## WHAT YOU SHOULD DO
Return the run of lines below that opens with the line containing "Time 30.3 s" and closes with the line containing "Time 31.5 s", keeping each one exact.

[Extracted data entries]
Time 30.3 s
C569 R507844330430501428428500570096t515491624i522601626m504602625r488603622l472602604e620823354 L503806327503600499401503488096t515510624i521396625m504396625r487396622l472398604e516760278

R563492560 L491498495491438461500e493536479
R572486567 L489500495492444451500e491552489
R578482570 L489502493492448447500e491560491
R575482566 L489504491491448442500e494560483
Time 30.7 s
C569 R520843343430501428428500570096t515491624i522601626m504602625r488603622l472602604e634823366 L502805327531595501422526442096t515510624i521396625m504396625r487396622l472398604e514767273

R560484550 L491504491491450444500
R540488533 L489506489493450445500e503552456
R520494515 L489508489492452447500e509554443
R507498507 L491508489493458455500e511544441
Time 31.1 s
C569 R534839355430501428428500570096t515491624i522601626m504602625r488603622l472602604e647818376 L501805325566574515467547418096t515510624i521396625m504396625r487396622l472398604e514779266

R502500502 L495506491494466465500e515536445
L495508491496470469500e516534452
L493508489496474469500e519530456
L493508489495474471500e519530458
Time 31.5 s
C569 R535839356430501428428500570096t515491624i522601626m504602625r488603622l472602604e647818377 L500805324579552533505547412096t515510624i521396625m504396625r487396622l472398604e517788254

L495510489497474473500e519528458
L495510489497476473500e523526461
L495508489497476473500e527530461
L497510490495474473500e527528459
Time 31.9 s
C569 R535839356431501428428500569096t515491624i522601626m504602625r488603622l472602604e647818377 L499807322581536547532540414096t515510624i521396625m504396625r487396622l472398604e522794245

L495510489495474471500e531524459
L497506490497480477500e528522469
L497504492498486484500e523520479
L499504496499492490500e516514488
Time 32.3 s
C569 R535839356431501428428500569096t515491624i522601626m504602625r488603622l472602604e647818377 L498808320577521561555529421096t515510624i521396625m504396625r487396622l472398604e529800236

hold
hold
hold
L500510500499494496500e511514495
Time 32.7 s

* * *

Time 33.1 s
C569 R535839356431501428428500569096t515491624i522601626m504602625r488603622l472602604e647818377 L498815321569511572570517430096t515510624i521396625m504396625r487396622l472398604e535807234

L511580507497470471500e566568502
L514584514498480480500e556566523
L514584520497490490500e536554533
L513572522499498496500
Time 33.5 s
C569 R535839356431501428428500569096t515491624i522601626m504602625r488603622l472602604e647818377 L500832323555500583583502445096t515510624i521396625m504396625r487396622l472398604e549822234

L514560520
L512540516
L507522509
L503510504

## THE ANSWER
Time 30.3 s
C569 R507844330430501428428500570096t515491624i522601626m504602625r488603622l472602604e620823354 L503806327503600499401503488096t515510624i521396625m504396625r487396622l472398604e516760278

R563492560 L491498495491438461500e493536479
R572486567 L489500495492444451500e491552489
R578482570 L489502493492448447500e491560491
R575482566 L489504491491448442500e494560483
Time 30.7 s
C569 R520843343430501428428500570096t515491624i522601626m504602625r488603622l472602604e634823366 L502805327531595501422526442096t515510624i521396625m504396625r487396622l472398604e514767273

R560484550 L491504491491450444500
R540488533 L489506489493450445500e503552456
R520494515 L489508489492452447500e509554443
R507498507 L491508489493458455500e511544441
Time 31.1 s
C569 R534839355430501428428500570096t515491624i522601626m504602625r488603622l472602604e647818376 L501805325566574515467547418096t515510624i521396625m504396625r487396622l472398604e514779266

R502500502 L495506491494466465500e515536445
L495508491496470469500e516534452
L493508489496474469500e519530456
L493508489495474471500e519530458
Time 31.5 s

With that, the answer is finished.